The flight attendant overheard, and as the female soldier headed to retrieve Staubach, the attendant said she had a no-show and both could sit in first class.

The flight attendant returned with the female soldier, but Staubach sent a double amputee Army soldier to sit in his seat. Staubach remained in coach the entire flight and disembarked last. My brother asked for an autograph for my birthday; Staubauch said certainly. It's a great gift, but the greater gift is knowing Roger Staubach is still Captain America.

— Drew Werner, Addison, TX

Friday, May 7, 2010

I Said A Mother's Prayer For You


I said a Mother's Day prayer for you
to thank the Lord above
for blessing me with a lifetime
of your tenderhearted love.
I thanked God for the caring
you've shown me through the years,
for the closeness we've enjoyed
in time of laughter and of tears.
And so, I thank you from the heart
for all you've done for me
and I bless the Lord for giving me
the best mother there could be!
- Author - Unknown

Friday, October 16, 2009

Behind Blue Eyes



The above photograph of my Mother and me was taken by my son when she was in the hospital after a fall last month. We were having a particularly good visit when this photo was taken.
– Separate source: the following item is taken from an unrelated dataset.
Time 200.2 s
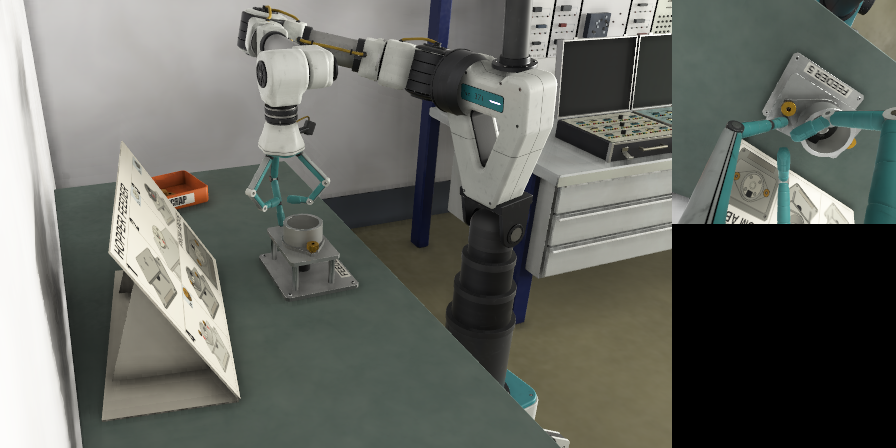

It is remarkable for several reasons, most notably the empty look in Mom's eyes. It is the look of Alzheimer's. It was difficult for her to find her smile that day. Though she was happy during our visit.
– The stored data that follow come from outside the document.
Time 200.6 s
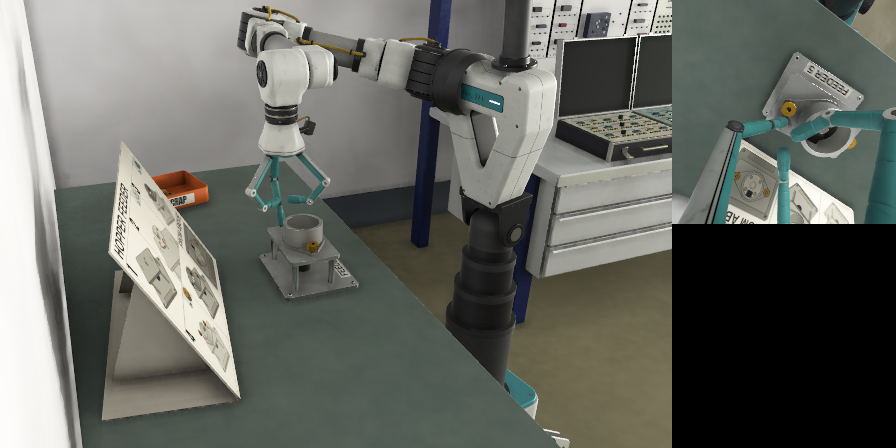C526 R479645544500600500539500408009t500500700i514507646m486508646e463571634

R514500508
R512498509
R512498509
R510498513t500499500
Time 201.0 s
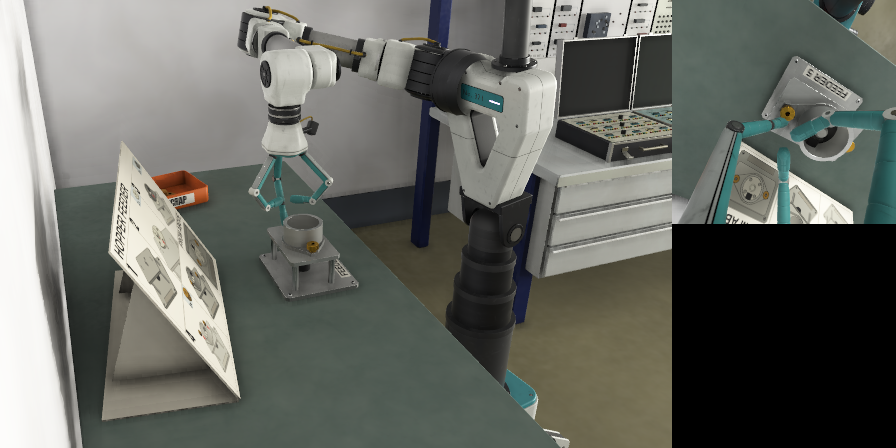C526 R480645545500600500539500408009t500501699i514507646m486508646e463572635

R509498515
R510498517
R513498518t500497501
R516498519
When I showed the photograph to Mom, her only comment was how old she looked.

My son submitted this photograph in the 2009 PTA Reflections Arts in Education Program at his school where it won an "Award of Excellence" Blue Ribbon, and will be submitted for district judging.

CONGRATULATIONS are in order to MJM for capturing such a striking, yet loving photograph.
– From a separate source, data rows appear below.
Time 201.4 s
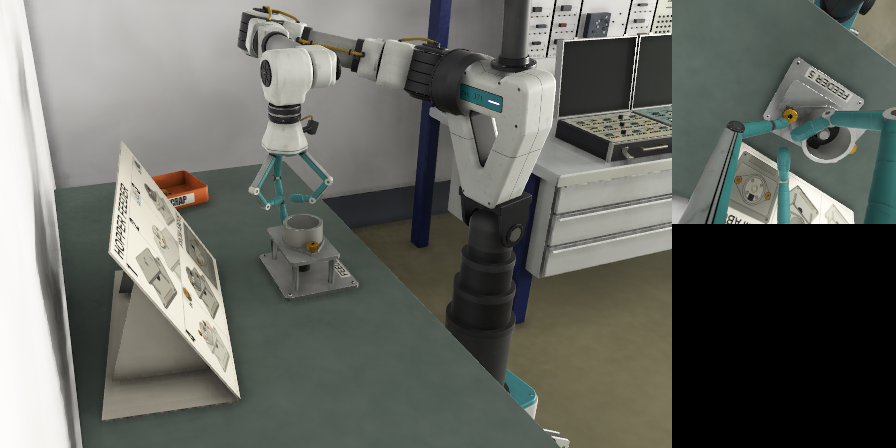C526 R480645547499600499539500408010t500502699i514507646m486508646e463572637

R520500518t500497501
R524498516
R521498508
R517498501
Wednesday, September 30, 2009

Reboot

I am thrilled to report that Mom will NOT have to have the VP Shunt replaced at this time.

The Neurosurgeon successfully reprogrammed the shunt yesterday using a different machine and said that he doesn't need to see her again for another month. He set the program so that it would not drain a lot of fluid, and will slowly (over a period of months) increase the amount of fluid being drained again. Although, not to the level it had reset itself to...the reason which still remains a mystery; as does the reason his machine was unable to reprogram the shunt the first three times he tried. He said he would contact the manufacturer of the machine to ensure it was working properly. Obviously, if his machine checks out, this could still mean there is a problem with Mom's shunt. If his machine needs recalibration, then Mom's shunt is probably ok. Only time will tell.

Ok...that's a lot of medical babble, but it's good news.

During the visit, Mom was insistent that there is nothing medically wrong with her. She did acknowledge having a fall...on her Patio at home, about "a week ago". (The fall she remembers occurred last "Fall"). Initially, I told her that isn't where she fell, but when she called me a liar and got upset, I let it go. She thinks that it's "Spring" and time to get her tomato's planted.
I asked if she'd visited the vegetable garden at AC, and she said yes, but it isn't "her" garden. After I gave her the medication the staff sent with me, we went for the CT Scan, and I noticed a chip on her glasses. When I told her about it, and said I should make an eye appointment for her, she said, "You are so good to me." I was worried about how she would act when I returned her to AC, but she got out of the car without problem and said, "I hoped you were taking me home. "
My Mother-in-Law visited her a short time later and said that she had a nice visit with her. She reported that Mom said the Doctor gave her a "clean bill of health".

The staff at AC reports that she is becoming agitated more frequently the longer she has been there (approximately 2 weeks if you subtract the days she spent in the hospital because of her fall). I feel confident that this will pass in time, though it may take awhile. Hopefully, her medications can be adjusted give her some relief from her obsessive thoughts. I pray for their patience.

Overall, I'm pleased with the day, and that's all I can ask for.